If you need help designing a sunset policy for your specific audience and sending patterns, schedule a consultation — I'll build a sunset framework that maximizes re-engagement recovery while protecting your reputation.
Sources
- Gmail: Bulk Sender Requirements
- Validity: Re-engagement Campaign Best Practices
- M3AAWG: List Hygiene Best Practices
- Klaviyo: Sunset Flow Documentation
v1.0 · March 2026
Frequently Asked Questions
What is an email sunset policy?
A documented rule defining when you stop sending email to inactive subscribers. It typically includes engagement thresholds (no opens/clicks for X days), a re-engagement phase (win-back campaign), and a removal timeline (permanent suppression after Y days of inactivity).

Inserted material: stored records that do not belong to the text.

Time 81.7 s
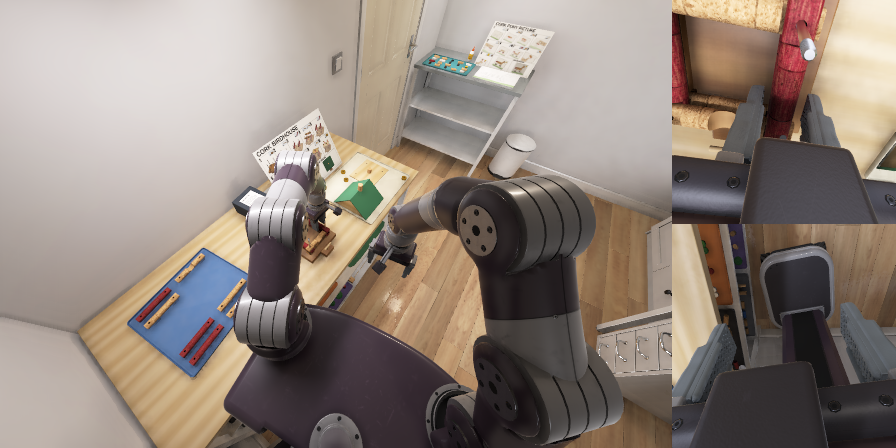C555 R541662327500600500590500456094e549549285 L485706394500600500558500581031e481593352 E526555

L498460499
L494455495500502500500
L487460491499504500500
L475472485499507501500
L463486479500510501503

When should you sunset email subscribers?
Start the sunset process at 90 days of inactivity (no opens or clicks). Run a re-engagement campaign. If no engagement after 14-30 days of re-engagement, suppress from all sending. Remove from list entirely after 180 days of total inactivity.
Won't sunsetting reduce my list size?
Yes, and that's the point. A smaller list of engaged subscribers outperforms a larger list of mixed engagement. Sending to 50,000 engaged subscribers delivers better results than sending to 100,000 where 50,000 never open. The engaged list has better inbox placement, higher open rates, and generates more revenue per send.